Other than a new crop of DJs and a new morning show (JB & Sandy--it's no B.J. and the Bear, but it'll do), the average listener probably won't notice much. In fact, the above-average listener won't notice much, either. Instead of being a mainstream Top 40 station targeting high school kids and possibly their moms, WILD 100 is now a mainstream Top 40 station aimed at adults age 18 to 34. In other words, they just want to give themselves an excuse when Kidd Kraddick and the shiny, happy folks at KISS continue delivering ass-kickings each time a new ratings book arrives. "In the grand scheme of things, they're the same," a local DJ says. Which means we can keep on not listening to them...
In other radio news: The Adventure Club, KDGE-FM's long-running Sunday-night specialty show, will celebrate its seven-year anniversary the same way it did last year, with a shindig at Trees. The lineup for this year's party isn't quite as sprawling as last year's dozen or so bands, but you will still get more than enough local rock for your 10 bucks. (Actually, $10.21 if you buy tickets in advance, and $11 at the door.) Chomsky, Legendary Crystal Chandelier, The Rocket Summer, Lift to Experience, Fred Savage Fanclub and The Polyphonic Spree will all perform, and for The Rocket Summer and Fred Savage Fanclub, it will be their first show ever. Doors open at 8 p.m., and we advise arriving early if you wanna hear Adventure Club host Josh Venable say something coherent. Any later than, say, 11 p.m., and all bets are off. OK, we're only kidding. We'll give him until midnight...

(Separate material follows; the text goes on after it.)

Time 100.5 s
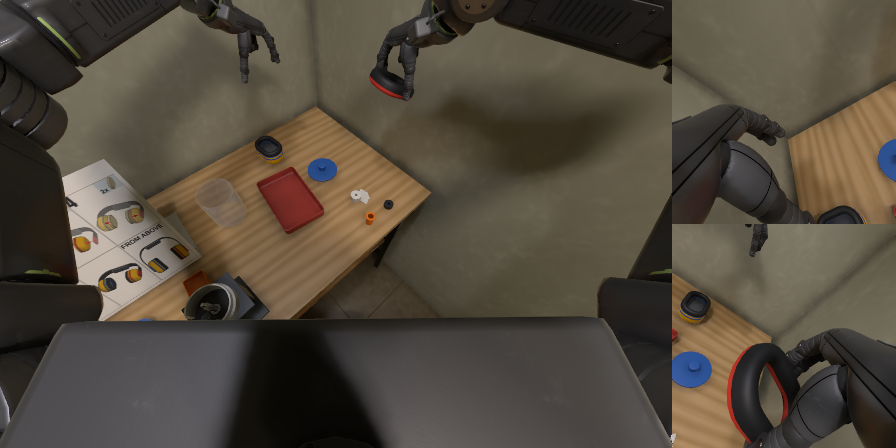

Really fast: Little Grizzly's second album, titled I'd Be Lying If I Said I Wasn't Scared, is approaching completion. The follow-up to 1999's Please Let Me Go, It Wasn't Meant to Be, should be out at the end of August on Quality Park Records. If you haven't seen the boys play live in a while, you, sir or ma'am, are missing out, and we are very disappointed in you. Pinkston is also wrapping up a new album, its first full-length, at Last Beat's studio. Not sure on the title or when it'll be out--and actually, they might already be finished tinkering with it--so we'll just guess later this year. In the meantime, Todd Deatherage's new album, Dream Upon a Fallen Star, is in stores now.